Diabetes e Cirurgia: Controle Glicêmico Pré-Operatório

HE Jayme Neves - Hospital Escola Jayme dos Santos Neves (ES) — Prova 2025

Enunciado

Paciente masculino obeso teve diagnosticado doença de via biliar, sendo indicado o procedimento cirúrgico para a correção da patologia, por ser diabético tipo 2 foi solicitado internação na véspera para sua avaliação. Sobre isso, indique o item correto:

Alternativas

  1. A) é recomendado otimizar o controle glicêmico no período pré-operatório em pacientes com DM prévio, sendo desejável uma hemoglobina glicada (HbA1c) abaixo de 5%.
  2. B) é recomendado otimizar o controle glicêmico no período pré-operatório em pacientes com DM prévio, sendo desejável uma hemoglobina glicada (HbA1c) abaixo de 8%.
  3. C) é recomendado otimizar o controle glicêmico no período pré-operatório em pacientes com DM prévio, sendo desejável uma hemoglobina glicada (HbA1c) acima de 9%.
  4. D) é recomendado otimizar o controle glicêmico no período pré-operatório em pacientes com DM prévio, não sendo desejável uma hemoglobina glicada (HbA1c) abaixo de 8%

Pérola Clínica

DM pré-operatório → Otimizar controle glicêmico, HbA1c desejável < 8% para reduzir riscos.

Resumo-Chave

Em pacientes diabéticos submetidos a cirurgia, a otimização do controle glicêmico no período pré-operatório é fundamental para reduzir o risco de complicações. Uma hemoglobina glicada (HbA1c) abaixo de 8% é geralmente considerada um alvo seguro e alcançável, equilibrando o risco de hiperglicemia e hipoglicemia perioperatória.

Contexto Educacional

Pacientes com Diabetes Mellitus (DM) submetidos a procedimentos cirúrgicos apresentam um risco aumentado de complicações perioperatórias devido à hiperglicemia e às comorbidades associadas à doença. A otimização do controle glicêmico no período pré-operatório é, portanto, uma etapa crítica na avaliação e preparo desses pacientes. A prevalência de DM na população cirúrgica é significativa, tornando este um tema de grande importância clínica. A fisiopatologia da hiperglicemia perioperatória envolve o estresse cirúrgico, que leva à liberação de hormônios contrarreguladores (cortisol, catecolaminas, glucagon), resultando em aumento da produção hepática de glicose e resistência à insulina. O diagnóstico do status glicêmico é feito pela dosagem da glicemia de jejum, glicemia pós-prandial e, principalmente, da hemoglobina glicada (HbA1c), que reflete o controle glicêmico dos últimos 2-3 meses. O tratamento pré-operatório visa atingir uma HbA1c abaixo de 8% para a maioria dos pacientes, um alvo que equilibra a redução de riscos de complicações com a minimização do risco de hipoglicemia. O manejo pode envolver ajuste da medicação oral, introdução ou otimização da insulinoterapia, e monitorização rigorosa da glicemia. No intra e pós-operatório, a manutenção da glicemia em um intervalo alvo (geralmente 140-180 mg/dL) é crucial para prevenir complicações e promover uma recuperação segura.

Perguntas Frequentes

Por que o controle glicêmico é tão importante no período pré-operatório para pacientes diabéticos?

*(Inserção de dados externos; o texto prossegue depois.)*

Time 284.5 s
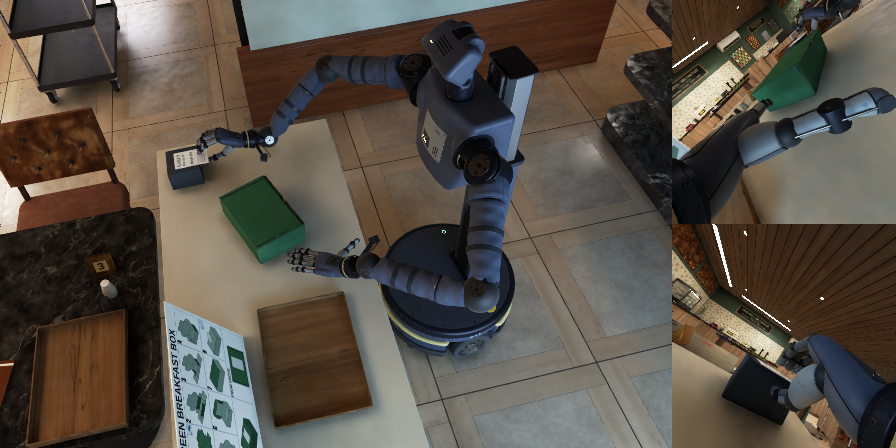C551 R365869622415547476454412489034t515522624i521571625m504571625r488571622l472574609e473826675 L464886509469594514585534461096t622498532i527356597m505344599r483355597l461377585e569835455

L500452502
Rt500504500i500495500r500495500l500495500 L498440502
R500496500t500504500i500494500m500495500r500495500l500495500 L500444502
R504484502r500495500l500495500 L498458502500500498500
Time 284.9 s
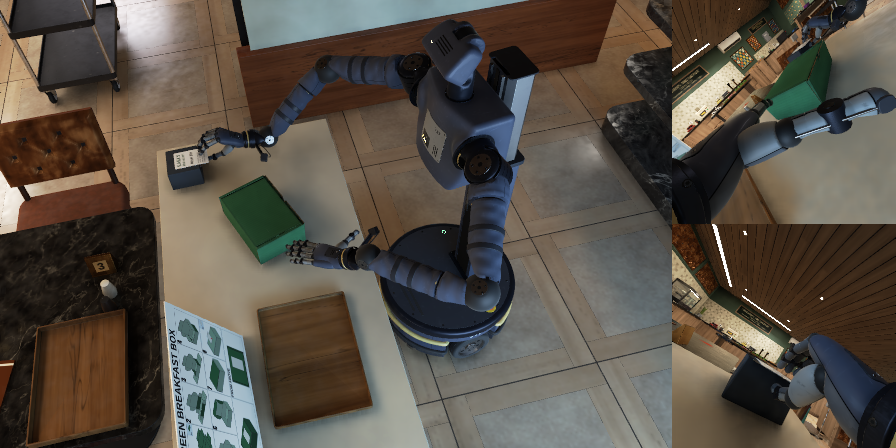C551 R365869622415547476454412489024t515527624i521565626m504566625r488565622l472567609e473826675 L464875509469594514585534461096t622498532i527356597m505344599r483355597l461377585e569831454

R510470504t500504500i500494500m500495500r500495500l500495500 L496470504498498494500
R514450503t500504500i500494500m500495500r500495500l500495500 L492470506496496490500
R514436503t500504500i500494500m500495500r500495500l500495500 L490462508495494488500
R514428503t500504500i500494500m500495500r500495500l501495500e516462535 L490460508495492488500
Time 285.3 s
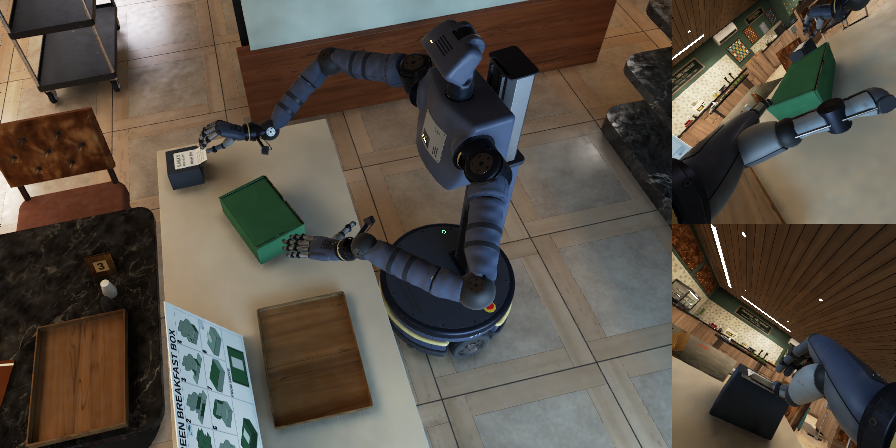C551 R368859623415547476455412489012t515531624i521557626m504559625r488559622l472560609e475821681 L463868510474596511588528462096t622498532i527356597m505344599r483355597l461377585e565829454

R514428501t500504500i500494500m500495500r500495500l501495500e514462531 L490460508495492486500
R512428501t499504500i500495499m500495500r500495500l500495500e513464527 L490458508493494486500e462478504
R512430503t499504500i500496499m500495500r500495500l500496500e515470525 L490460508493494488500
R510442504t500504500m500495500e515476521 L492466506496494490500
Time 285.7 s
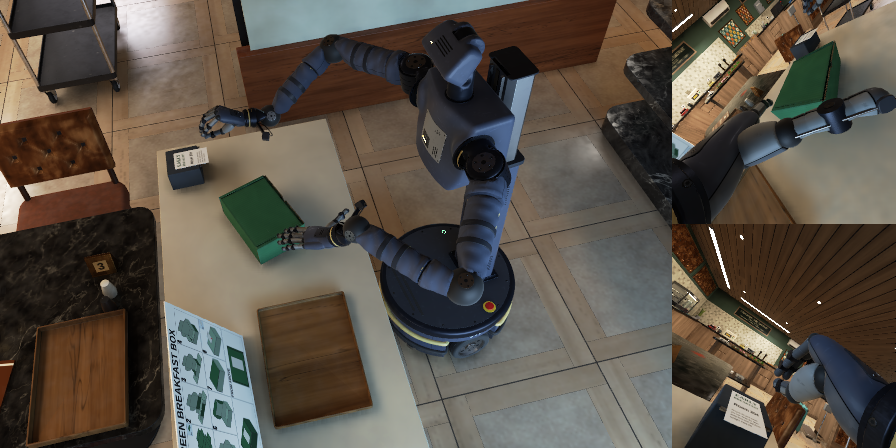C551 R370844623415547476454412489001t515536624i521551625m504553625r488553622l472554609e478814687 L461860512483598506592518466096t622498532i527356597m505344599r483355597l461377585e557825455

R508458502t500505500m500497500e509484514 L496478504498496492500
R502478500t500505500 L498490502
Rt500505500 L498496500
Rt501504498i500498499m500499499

O controle glicêmico adequado é crucial porque a hiperglicemia perioperatória está associada a um maior risco de complicações, como infecções do sítio cirúrgico, atraso na cicatrização de feridas, eventos cardiovasculares, insuficiência renal aguda e maior tempo de internação hospitalar.

Qual é a meta de hemoglobina glicada (HbA1c) recomendada para pacientes diabéticos antes da cirurgia?

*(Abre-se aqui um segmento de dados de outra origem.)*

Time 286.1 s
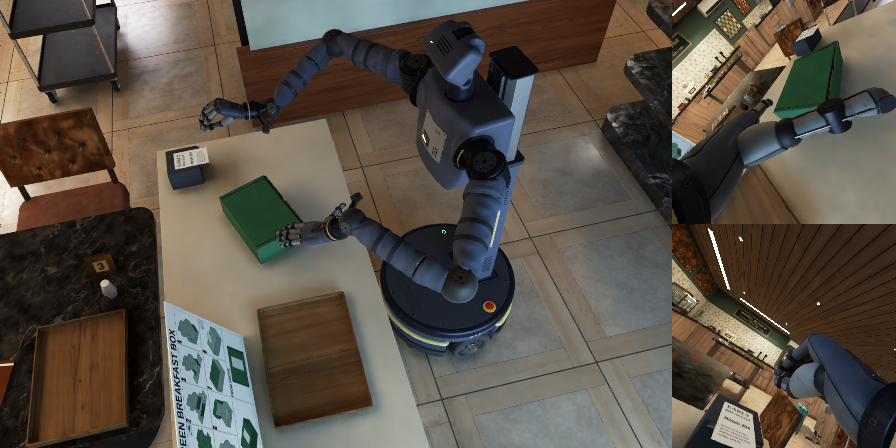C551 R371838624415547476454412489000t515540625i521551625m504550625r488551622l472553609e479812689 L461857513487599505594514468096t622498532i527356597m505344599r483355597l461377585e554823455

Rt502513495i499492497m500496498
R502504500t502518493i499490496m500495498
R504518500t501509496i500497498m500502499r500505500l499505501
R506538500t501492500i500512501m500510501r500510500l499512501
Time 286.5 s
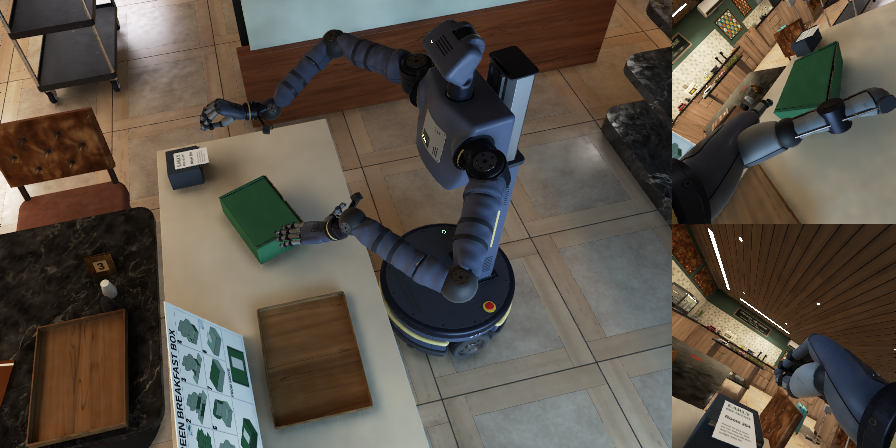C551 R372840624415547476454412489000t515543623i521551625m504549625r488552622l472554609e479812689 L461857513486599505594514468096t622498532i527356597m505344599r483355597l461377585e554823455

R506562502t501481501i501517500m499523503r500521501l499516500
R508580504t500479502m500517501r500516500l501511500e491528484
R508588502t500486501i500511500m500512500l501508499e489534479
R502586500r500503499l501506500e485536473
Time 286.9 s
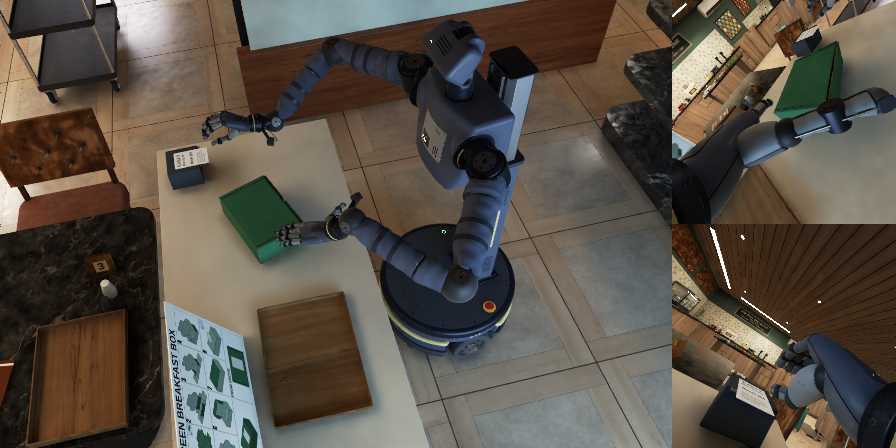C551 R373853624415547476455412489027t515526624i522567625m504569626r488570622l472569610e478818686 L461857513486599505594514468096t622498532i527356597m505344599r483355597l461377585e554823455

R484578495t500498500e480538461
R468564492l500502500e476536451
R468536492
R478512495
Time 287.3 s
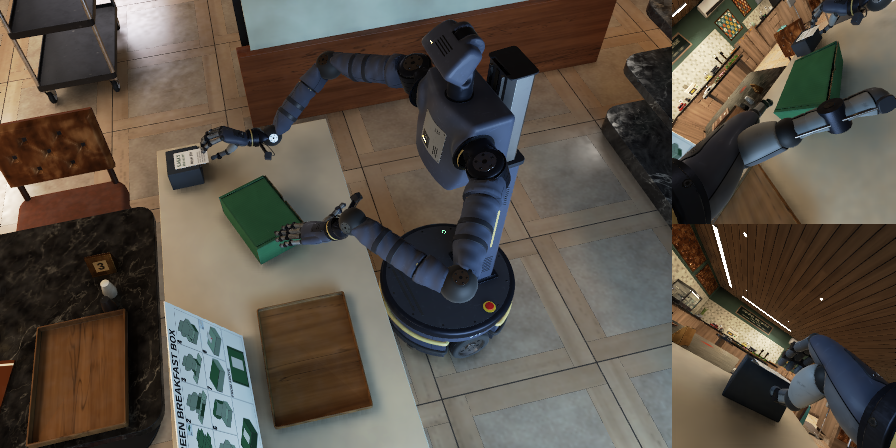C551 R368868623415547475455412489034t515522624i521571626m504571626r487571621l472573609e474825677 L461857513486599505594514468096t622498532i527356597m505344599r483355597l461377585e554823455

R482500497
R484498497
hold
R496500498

Para a maioria dos pacientes diabéticos submetidos a cirurgia eletiva, a meta de hemoglobina glicada (HbA1c) recomendada é abaixo de 8%. Valores muito mais baixos podem aumentar o risco de hipoglicemia, enquanto valores muito altos aumentam o risco de complicações relacionadas à hiperglicemia.

Quais outras avaliações são importantes para um paciente diabético no pré-operatório?

Além do controle glicêmico, é fundamental avaliar a presença de complicações crônicas do diabetes, como doença cardiovascular, nefropatia, neuropatia e retinopatia. A otimização da pressão arterial e a avaliação da função renal também são componentes essenciais da avaliação pré-operatória.